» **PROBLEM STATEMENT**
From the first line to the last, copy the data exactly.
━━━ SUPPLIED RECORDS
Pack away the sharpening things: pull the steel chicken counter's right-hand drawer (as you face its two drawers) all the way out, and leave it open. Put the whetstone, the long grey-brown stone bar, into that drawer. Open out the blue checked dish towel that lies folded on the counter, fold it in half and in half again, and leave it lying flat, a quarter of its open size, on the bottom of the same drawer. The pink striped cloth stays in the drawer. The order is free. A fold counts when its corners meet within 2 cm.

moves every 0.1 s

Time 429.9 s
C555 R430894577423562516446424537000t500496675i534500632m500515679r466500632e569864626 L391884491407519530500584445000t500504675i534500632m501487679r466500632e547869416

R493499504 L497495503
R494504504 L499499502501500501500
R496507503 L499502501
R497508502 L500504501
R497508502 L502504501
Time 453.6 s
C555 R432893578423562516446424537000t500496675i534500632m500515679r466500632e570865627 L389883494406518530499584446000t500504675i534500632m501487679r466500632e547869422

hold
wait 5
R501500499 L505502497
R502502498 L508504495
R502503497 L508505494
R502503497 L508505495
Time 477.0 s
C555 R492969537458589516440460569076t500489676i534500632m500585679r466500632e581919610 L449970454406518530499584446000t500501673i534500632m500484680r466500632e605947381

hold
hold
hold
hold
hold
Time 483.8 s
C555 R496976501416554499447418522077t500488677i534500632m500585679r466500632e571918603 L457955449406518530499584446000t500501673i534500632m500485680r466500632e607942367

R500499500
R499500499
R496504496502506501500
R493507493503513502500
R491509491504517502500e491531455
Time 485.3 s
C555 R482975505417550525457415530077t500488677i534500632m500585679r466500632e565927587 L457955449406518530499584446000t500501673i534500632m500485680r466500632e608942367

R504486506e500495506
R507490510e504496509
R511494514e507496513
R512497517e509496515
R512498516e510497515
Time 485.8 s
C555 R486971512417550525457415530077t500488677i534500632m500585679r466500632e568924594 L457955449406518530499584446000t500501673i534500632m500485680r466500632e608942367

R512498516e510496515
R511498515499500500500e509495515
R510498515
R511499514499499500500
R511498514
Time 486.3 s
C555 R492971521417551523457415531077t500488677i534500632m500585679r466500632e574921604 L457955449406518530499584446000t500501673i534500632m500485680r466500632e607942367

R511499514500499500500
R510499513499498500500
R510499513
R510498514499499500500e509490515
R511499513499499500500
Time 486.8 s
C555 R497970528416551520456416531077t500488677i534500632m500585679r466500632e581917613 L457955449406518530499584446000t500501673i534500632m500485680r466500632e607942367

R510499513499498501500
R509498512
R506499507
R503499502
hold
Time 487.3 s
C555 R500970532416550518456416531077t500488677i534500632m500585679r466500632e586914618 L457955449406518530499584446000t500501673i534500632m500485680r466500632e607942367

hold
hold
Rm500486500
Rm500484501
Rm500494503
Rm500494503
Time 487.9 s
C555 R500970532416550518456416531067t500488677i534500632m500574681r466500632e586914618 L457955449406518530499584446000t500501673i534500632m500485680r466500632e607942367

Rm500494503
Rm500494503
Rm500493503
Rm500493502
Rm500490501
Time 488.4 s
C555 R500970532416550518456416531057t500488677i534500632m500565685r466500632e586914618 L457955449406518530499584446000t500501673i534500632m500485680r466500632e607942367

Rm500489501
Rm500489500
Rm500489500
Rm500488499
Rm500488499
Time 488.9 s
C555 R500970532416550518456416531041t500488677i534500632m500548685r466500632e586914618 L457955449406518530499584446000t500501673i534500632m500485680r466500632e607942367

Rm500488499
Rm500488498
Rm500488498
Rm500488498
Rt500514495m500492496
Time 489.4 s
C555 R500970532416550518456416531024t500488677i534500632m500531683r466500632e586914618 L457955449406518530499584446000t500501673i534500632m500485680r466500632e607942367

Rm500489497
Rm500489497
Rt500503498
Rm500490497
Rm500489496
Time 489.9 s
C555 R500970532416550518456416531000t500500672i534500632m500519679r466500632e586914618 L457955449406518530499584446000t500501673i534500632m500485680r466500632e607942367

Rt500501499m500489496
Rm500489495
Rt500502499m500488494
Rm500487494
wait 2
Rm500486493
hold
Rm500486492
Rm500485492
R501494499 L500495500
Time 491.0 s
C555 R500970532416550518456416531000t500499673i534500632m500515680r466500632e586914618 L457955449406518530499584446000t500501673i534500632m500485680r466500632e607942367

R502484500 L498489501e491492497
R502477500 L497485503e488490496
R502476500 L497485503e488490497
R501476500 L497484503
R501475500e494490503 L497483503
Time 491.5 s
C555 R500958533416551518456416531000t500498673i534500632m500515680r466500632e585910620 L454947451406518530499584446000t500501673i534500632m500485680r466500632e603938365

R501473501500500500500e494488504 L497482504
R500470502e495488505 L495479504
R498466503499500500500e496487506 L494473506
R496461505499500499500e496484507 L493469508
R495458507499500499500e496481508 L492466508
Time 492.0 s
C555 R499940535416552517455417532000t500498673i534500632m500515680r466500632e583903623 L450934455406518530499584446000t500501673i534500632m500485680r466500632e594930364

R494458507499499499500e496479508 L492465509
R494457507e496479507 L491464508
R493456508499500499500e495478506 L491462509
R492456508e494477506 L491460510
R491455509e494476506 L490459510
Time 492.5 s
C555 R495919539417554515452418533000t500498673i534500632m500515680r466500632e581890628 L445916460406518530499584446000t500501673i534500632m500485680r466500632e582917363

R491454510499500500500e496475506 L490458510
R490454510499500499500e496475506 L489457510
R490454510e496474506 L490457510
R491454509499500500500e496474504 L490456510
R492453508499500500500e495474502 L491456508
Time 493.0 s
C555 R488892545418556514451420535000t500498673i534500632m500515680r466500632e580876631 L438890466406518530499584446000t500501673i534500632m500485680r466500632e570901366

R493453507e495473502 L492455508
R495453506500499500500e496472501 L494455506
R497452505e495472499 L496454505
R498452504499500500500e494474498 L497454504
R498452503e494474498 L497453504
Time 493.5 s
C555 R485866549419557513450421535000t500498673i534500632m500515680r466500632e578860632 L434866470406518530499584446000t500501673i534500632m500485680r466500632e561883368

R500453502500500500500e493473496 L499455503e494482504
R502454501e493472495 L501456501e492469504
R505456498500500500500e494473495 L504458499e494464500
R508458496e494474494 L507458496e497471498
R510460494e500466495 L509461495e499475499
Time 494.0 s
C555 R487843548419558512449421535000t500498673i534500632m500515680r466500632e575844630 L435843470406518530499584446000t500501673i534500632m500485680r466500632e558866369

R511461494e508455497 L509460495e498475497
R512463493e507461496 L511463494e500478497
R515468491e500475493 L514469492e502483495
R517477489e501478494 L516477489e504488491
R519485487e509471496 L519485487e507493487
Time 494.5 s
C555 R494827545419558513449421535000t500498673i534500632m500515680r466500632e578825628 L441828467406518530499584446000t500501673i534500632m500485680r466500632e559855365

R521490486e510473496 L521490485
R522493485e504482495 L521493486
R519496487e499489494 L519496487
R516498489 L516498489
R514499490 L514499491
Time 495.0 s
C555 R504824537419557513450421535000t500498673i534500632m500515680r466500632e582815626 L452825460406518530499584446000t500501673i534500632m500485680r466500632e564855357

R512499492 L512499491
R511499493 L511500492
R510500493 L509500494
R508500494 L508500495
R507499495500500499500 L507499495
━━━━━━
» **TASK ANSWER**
Pack away the sharpening things: pull the steel chicken counter's right-hand drawer (as you face its two drawers) all the way out, and leave it open. Put the whetstone, the long grey-brown stone bar, into that drawer. Open out the blue checked dish towel that lies folded on the counter, fold it in half and in half again, and leave it lying flat, a quarter of its open size, on the bottom of the same drawer. The pink striped cloth stays in the drawer. The order is free. A fold counts when its corners meet within 2 cm.

moves every 0.1 s

Time 429.9 s
C555 R430894577423562516446424537000t500496675i534500632m500515679r466500632e569864626 L391884491407519530500584445000t500504675i534500632m501487679r466500632e547869416

R493499504 L497495503
R494504504 L499499502501500501500
R496507503 L499502501
R497508502 L500504501
R497508502 L502504501
Time 453.6 s
C555 R432893578423562516446424537000t500496675i534500632m500515679r466500632e570865627 L389883494406518530499584446000t500504675i534500632m501487679r466500632e547869422

hold
wait 5
R501500499 L505502497
R502502498 L508504495
R502503497 L508505494
R502503497 L508505495
Time 477.0 s
C555 R492969537458589516440460569076t500489676i534500632m500585679r466500632e581919610 L449970454406518530499584446000t500501673i534500632m500484680r466500632e605947381

hold
hold
hold
hold
hold
Time 483.8 s
C555 R496976501416554499447418522077t500488677i534500632m500585679r466500632e571918603 L457955449406518530499584446000t500501673i534500632m500485680r466500632e607942367

R500499500
R499500499
R496504496502506501500
R493507493503513502500
R491509491504517502500e491531455
Time 485.3 s
C555 R482975505417550525457415530077t500488677i534500632m500585679r466500632e565927587 L457955449406518530499584446000t500501673i534500632m500485680r466500632e608942367

R504486506e500495506
R507490510e504496509
R511494514e507496513
R512497517e509496515
R512498516e510497515
Time 485.8 s
C555 R486971512417550525457415530077t500488677i534500632m500585679r466500632e568924594 L457955449406518530499584446000t500501673i534500632m500485680r466500632e608942367

R512498516e510496515
R511498515499500500500e509495515
R510498515
R511499514499499500500
R511498514
Time 486.3 s
C555 R492971521417551523457415531077t500488677i534500632m500585679r466500632e574921604 L457955449406518530499584446000t500501673i534500632m500485680r466500632e607942367

R511499514500499500500
R510499513499498500500
R510499513
R510498514499499500500e509490515
R511499513499499500500
Time 486.8 s
C555 R497970528416551520456416531077t500488677i534500632m500585679r466500632e581917613 L457955449406518530499584446000t500501673i534500632m500485680r466500632e607942367

R510499513499498501500
R509498512
R506499507
R503499502
hold
Time 487.3 s
C555 R500970532416550518456416531077t500488677i534500632m500585679r466500632e586914618 L457955449406518530499584446000t500501673i534500632m500485680r466500632e607942367

hold
hold
Rm500486500
Rm500484501
Rm500494503
Rm500494503
Time 487.9 s
C555 R500970532416550518456416531067t500488677i534500632m500574681r466500632e586914618 L457955449406518530499584446000t500501673i534500632m500485680r466500632e607942367

Rm500494503
Rm500494503
Rm500493503
Rm500493502
Rm500490501
Time 488.4 s
C555 R500970532416550518456416531057t500488677i534500632m500565685r466500632e586914618 L457955449406518530499584446000t500501673i534500632m500485680r466500632e607942367

Rm500489501
Rm500489500
Rm500489500
Rm500488499
Rm500488499
Time 488.9 s
C555 R500970532416550518456416531041t500488677i534500632m500548685r466500632e586914618 L457955449406518530499584446000t500501673i534500632m500485680r466500632e607942367

Rm500488499
Rm500488498
Rm500488498
Rm500488498
Rt500514495m500492496
Time 489.4 s
C555 R500970532416550518456416531024t500488677i534500632m500531683r466500632e586914618 L457955449406518530499584446000t500501673i534500632m500485680r466500632e607942367

Rm500489497
Rm500489497
Rt500503498
Rm500490497
Rm500489496
Time 489.9 s
C555 R500970532416550518456416531000t500500672i534500632m500519679r466500632e586914618 L457955449406518530499584446000t500501673i534500632m500485680r466500632e607942367

Rt500501499m500489496
Rm500489495
Rt500502499m500488494
Rm500487494
wait 2
Rm500486493
hold
Rm500486492
Rm500485492
R501494499 L500495500
Time 491.0 s
C555 R500970532416550518456416531000t500499673i534500632m500515680r466500632e586914618 L457955449406518530499584446000t500501673i534500632m500485680r466500632e607942367

R502484500 L498489501e491492497
R502477500 L497485503e488490496
R502476500 L497485503e488490497
R501476500 L497484503
R501475500e494490503 L497483503
Time 491.5 s
C555 R500958533416551518456416531000t500498673i534500632m500515680r466500632e585910620 L454947451406518530499584446000t500501673i534500632m500485680r466500632e603938365

R501473501500500500500e494488504 L497482504
R500470502e495488505 L495479504
R498466503499500500500e496487506 L494473506
R496461505499500499500e496484507 L493469508
R495458507499500499500e496481508 L492466508
Time 492.0 s
C555 R499940535416552517455417532000t500498673i534500632m500515680r466500632e583903623 L450934455406518530499584446000t500501673i534500632m500485680r466500632e594930364

R494458507499499499500e496479508 L492465509
R494457507e496479507 L491464508
R493456508499500499500e495478506 L491462509
R492456508e494477506 L491460510
R491455509e494476506 L490459510
Time 492.5 s
C555 R495919539417554515452418533000t500498673i534500632m500515680r466500632e581890628 L445916460406518530499584446000t500501673i534500632m500485680r466500632e582917363

R491454510499500500500e496475506 L490458510
R490454510499500499500e496475506 L489457510
R490454510e496474506 L490457510
R491454509499500500500e496474504 L490456510
R492453508499500500500e495474502 L491456508
Time 493.0 s
C555 R488892545418556514451420535000t500498673i534500632m500515680r466500632e580876631 L438890466406518530499584446000t500501673i534500632m500485680r466500632e570901366

R493453507e495473502 L492455508
R495453506500499500500e496472501 L494455506
R497452505e495472499 L496454505
R498452504499500500500e494474498 L497454504
R498452503e494474498 L497453504
Time 493.5 s
C555 R485866549419557513450421535000t500498673i534500632m500515680r466500632e578860632 L434866470406518530499584446000t500501673i534500632m500485680r466500632e561883368

R500453502500500500500e493473496 L499455503e494482504
R502454501e493472495 L501456501e492469504
R505456498500500500500e494473495 L504458499e494464500
R508458496e494474494 L507458496e497471498
R510460494e500466495 L509461495e499475499
Time 494.0 s
C555 R487843548419558512449421535000t500498673i534500632m500515680r466500632e575844630 L435843470406518530499584446000t500501673i534500632m500485680r466500632e558866369

R511461494e508455497 L509460495e498475497
R512463493e507461496 L511463494e500478497
R515468491e500475493 L514469492e502483495
R517477489e501478494 L516477489e504488491
R519485487e509471496 L519485487e507493487
Time 494.5 s
C555 R494827545419558513449421535000t500498673i534500632m500515680r466500632e578825628 L441828467406518530499584446000t500501673i534500632m500485680r466500632e559855365

R521490486e510473496 L521490485
R522493485e504482495 L521493486
R519496487e499489494 L519496487
R516498489 L516498489
R514499490 L514499491
Time 495.0 s
C555 R504824537419557513450421535000t500498673i534500632m500515680r466500632e582815626 L452825460406518530499584446000t500501673i534500632m500485680r466500632e564855357

R512499492 L512499491
R511499493 L511500492
R510500493 L509500494
R508500494 L508500495
R507499495500500499500 L507499495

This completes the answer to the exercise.